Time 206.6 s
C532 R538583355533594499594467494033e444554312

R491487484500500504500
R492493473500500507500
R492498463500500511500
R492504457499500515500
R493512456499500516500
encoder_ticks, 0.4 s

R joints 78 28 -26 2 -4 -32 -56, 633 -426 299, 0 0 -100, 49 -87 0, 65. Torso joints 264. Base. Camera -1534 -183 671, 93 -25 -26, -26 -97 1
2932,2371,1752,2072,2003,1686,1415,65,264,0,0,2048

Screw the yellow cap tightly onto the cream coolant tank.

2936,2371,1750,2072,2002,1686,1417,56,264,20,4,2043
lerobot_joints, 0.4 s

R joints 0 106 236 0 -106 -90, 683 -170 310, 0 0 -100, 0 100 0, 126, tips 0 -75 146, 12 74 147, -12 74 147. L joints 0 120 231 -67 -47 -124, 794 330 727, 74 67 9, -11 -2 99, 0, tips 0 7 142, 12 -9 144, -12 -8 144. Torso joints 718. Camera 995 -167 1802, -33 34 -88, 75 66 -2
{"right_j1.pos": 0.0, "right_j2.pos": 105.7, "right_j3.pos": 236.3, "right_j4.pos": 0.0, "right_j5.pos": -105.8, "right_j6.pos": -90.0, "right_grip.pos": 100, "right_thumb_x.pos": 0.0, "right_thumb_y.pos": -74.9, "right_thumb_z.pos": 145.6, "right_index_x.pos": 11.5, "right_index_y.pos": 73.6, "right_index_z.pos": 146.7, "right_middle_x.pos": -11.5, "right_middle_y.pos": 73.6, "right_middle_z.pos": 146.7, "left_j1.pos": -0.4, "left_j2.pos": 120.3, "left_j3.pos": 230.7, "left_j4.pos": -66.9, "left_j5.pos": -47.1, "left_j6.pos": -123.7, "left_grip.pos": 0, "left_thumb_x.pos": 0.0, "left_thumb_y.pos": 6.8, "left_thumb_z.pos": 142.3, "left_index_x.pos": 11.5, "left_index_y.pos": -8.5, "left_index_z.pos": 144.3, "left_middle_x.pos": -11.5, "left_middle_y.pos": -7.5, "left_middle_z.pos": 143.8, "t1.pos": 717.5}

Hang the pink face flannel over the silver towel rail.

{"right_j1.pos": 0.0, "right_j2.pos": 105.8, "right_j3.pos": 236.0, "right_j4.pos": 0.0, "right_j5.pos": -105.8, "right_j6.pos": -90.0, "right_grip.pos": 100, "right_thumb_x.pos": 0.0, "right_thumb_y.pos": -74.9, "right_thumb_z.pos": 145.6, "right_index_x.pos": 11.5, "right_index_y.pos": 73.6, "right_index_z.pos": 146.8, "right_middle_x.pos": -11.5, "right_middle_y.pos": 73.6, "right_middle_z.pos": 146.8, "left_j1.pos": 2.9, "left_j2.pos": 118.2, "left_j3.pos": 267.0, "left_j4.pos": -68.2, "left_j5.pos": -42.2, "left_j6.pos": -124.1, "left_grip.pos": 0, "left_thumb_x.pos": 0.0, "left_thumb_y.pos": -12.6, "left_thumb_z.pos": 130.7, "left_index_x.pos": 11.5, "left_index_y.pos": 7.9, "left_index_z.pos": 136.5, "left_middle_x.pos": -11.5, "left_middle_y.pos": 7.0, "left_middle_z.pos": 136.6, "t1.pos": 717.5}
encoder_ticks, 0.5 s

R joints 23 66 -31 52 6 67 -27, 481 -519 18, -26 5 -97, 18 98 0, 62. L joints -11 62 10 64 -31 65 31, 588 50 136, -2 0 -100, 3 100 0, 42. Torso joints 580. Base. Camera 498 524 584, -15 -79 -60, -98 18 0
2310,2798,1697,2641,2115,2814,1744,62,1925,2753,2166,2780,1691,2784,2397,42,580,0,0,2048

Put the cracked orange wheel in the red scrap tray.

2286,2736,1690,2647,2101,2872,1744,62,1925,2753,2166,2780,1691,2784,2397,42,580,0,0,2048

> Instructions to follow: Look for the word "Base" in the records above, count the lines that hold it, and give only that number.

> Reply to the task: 2